From Proposition 12.2.4, since $Df(c)$ is injective the exists a constant $\gamma'$ such that $\|Df(c)(u)\| \geqslant \gamma'\|u\|$. This is easily proved by using the fact that a linear operator is continuous and attains a maximum and minimum on the (compact) unit sphere.
We can define $\gamma = \frac{1}{2}\gamma'$ so that $\|Df(c)(u)\| \geqslant \gamma'\|u\| \geqslant 2\gamma\|u\|$.
There is a lemma that states if $f$ is continuously differentiable, then given $\gamma > 0$, for all points $u$ and $v$ sufficiently close to $c$, i.e. in the ball $B$ centered at $c$, we have
$$\|f(u) - f(v) - Df(c)(u-v)\| \leqslant \gamma \|u-v\|$$
The proof does, in fact, use the mean value theorem.

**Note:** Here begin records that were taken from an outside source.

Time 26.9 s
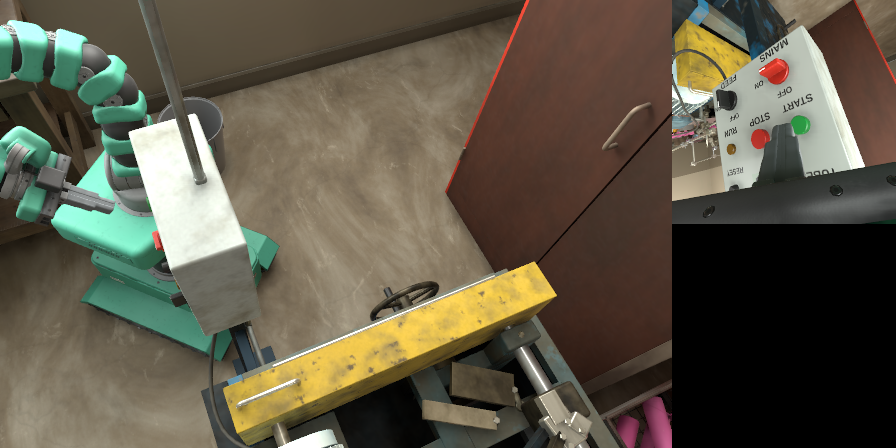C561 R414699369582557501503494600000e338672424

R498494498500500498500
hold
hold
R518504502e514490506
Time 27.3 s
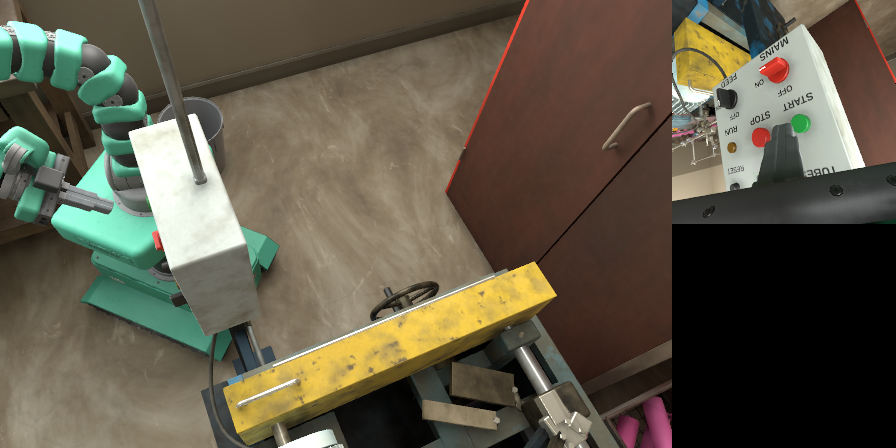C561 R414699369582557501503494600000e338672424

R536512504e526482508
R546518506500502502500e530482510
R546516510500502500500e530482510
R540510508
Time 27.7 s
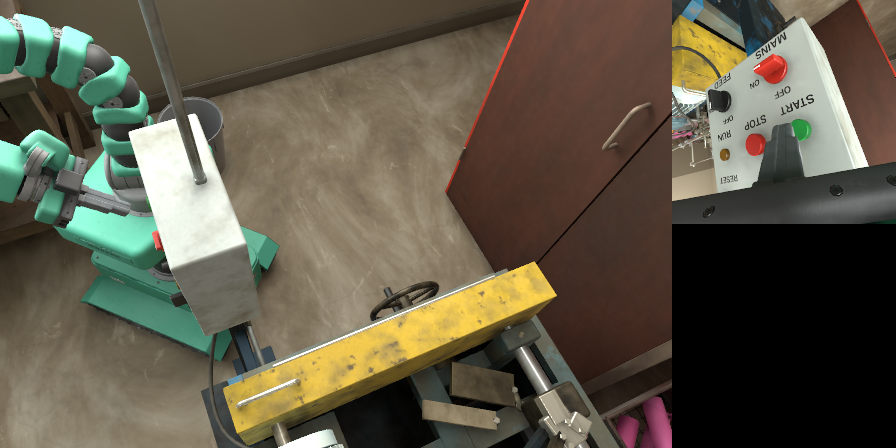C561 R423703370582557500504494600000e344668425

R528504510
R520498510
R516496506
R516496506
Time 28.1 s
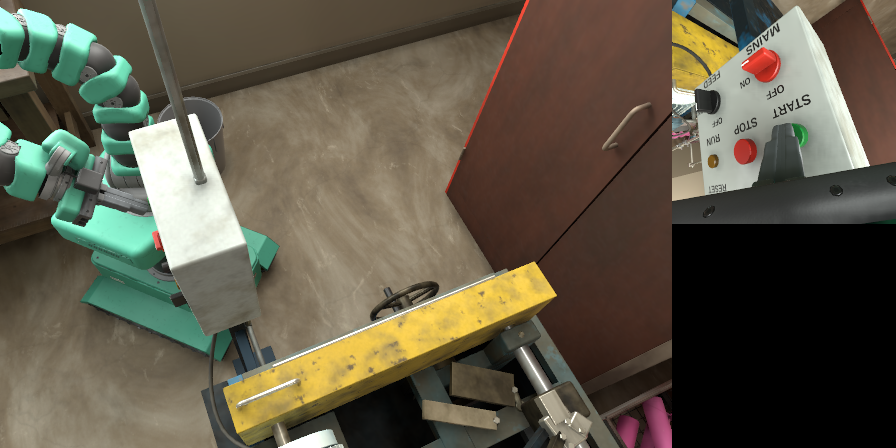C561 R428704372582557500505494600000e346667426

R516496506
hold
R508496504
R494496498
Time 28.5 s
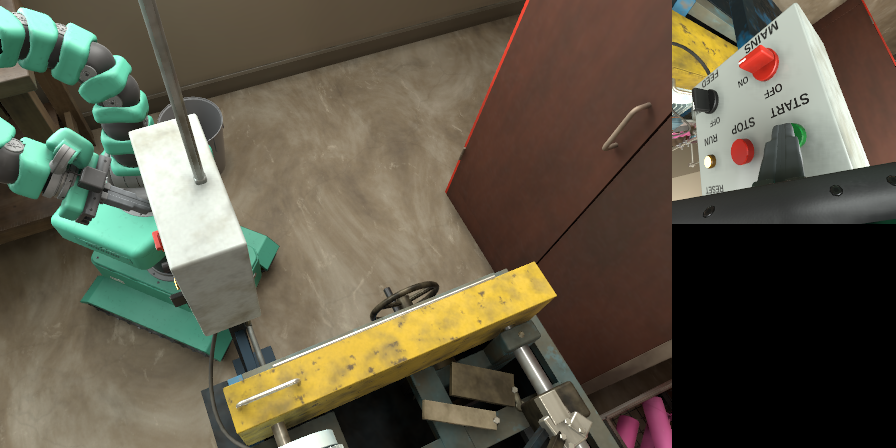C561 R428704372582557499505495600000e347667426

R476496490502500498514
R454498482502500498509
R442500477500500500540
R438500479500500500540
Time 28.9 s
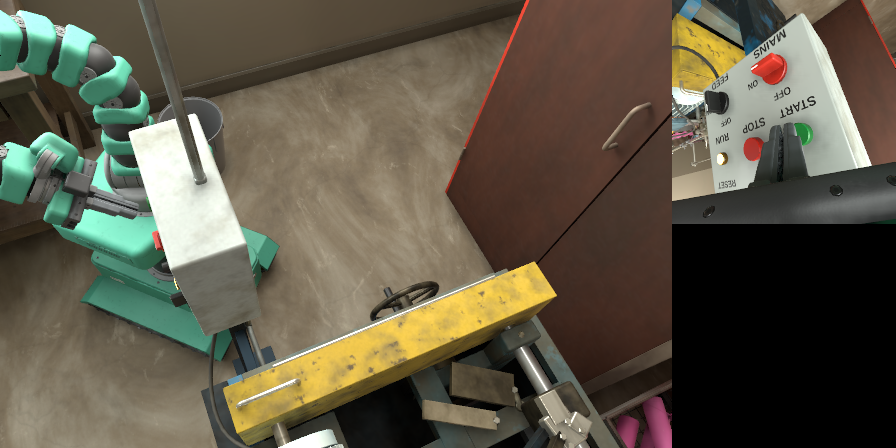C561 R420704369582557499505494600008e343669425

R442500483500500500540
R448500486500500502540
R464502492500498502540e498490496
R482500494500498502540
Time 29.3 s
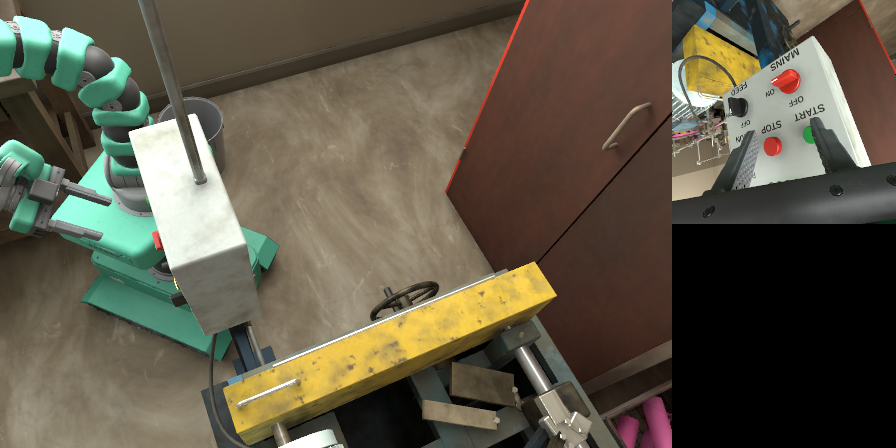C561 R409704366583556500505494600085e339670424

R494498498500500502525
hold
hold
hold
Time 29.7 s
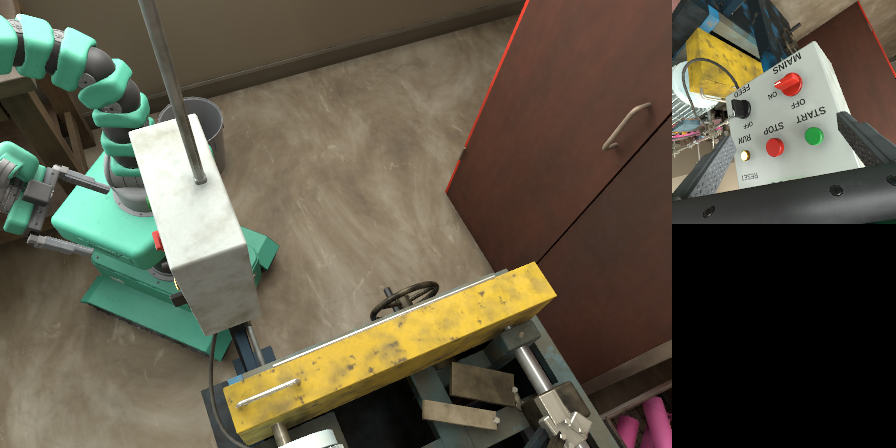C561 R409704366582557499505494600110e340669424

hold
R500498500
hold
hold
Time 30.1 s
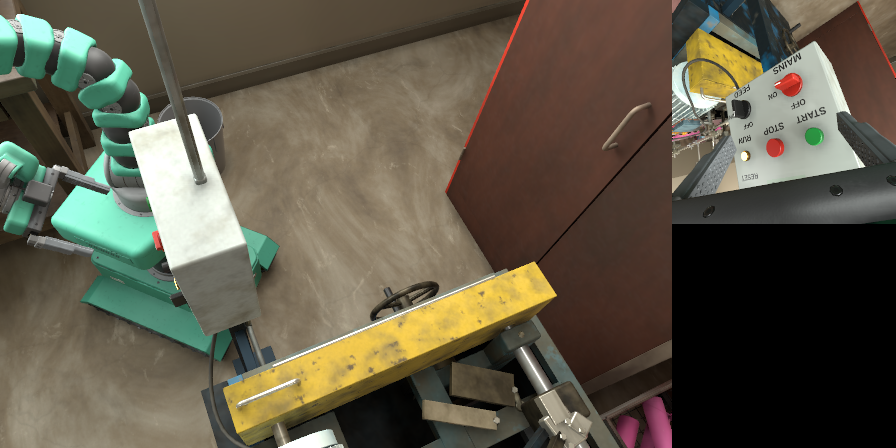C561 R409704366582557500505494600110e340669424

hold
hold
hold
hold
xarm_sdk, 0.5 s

By the reverse triangle inequality,
$$\|Df(c)(u-v)\| - \|f(u) - f(v)\|\leqslant\|f(u) - f(v) - Df(c)(u-v)\| \leqslant \gamma \|u-v\| $$
Hence,
$$\|f(u) - f(v)\| \geqslant \|Df(c)(u-v)\| - \gamma \|u-v\| \geqslant 2\gamma\|u-v\| - \gamma \|u-v\| = \gamma \|u-v\|$$